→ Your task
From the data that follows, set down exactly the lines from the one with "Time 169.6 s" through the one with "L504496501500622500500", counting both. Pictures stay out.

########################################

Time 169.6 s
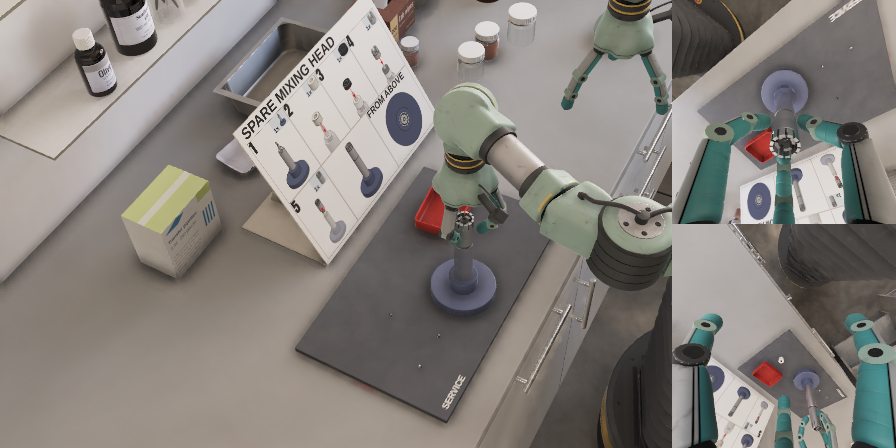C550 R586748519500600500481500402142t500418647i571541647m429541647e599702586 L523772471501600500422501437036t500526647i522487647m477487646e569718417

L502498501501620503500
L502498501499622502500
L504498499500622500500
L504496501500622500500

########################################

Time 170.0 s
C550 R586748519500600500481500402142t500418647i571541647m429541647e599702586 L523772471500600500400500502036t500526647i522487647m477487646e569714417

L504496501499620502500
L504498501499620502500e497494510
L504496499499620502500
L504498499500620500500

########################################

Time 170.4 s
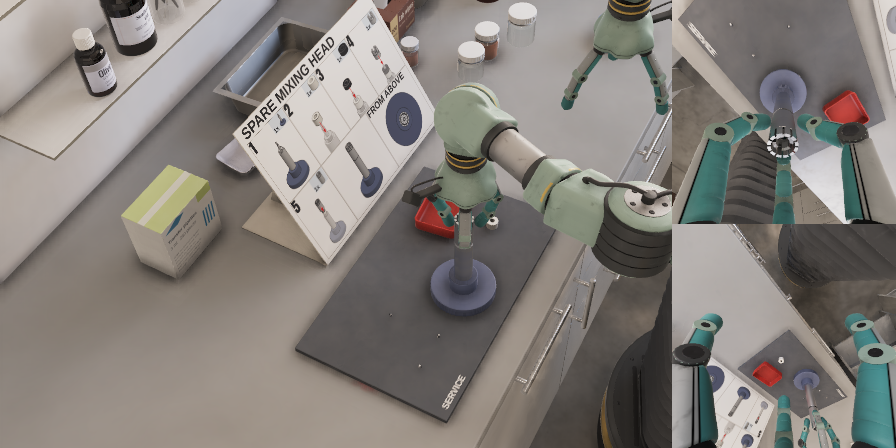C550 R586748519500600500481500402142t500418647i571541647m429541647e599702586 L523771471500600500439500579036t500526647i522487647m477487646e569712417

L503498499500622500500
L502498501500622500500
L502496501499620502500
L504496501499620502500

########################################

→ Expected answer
Time 169.6 s
C550 R586748519500600500481500402142t500418647i571541647m429541647e599702586 L523772471501600500422501437036t500526647i522487647m477487646e569718417

L502498501501620503500
L502498501499622502500
L504498499500622500500
L504496501500622500500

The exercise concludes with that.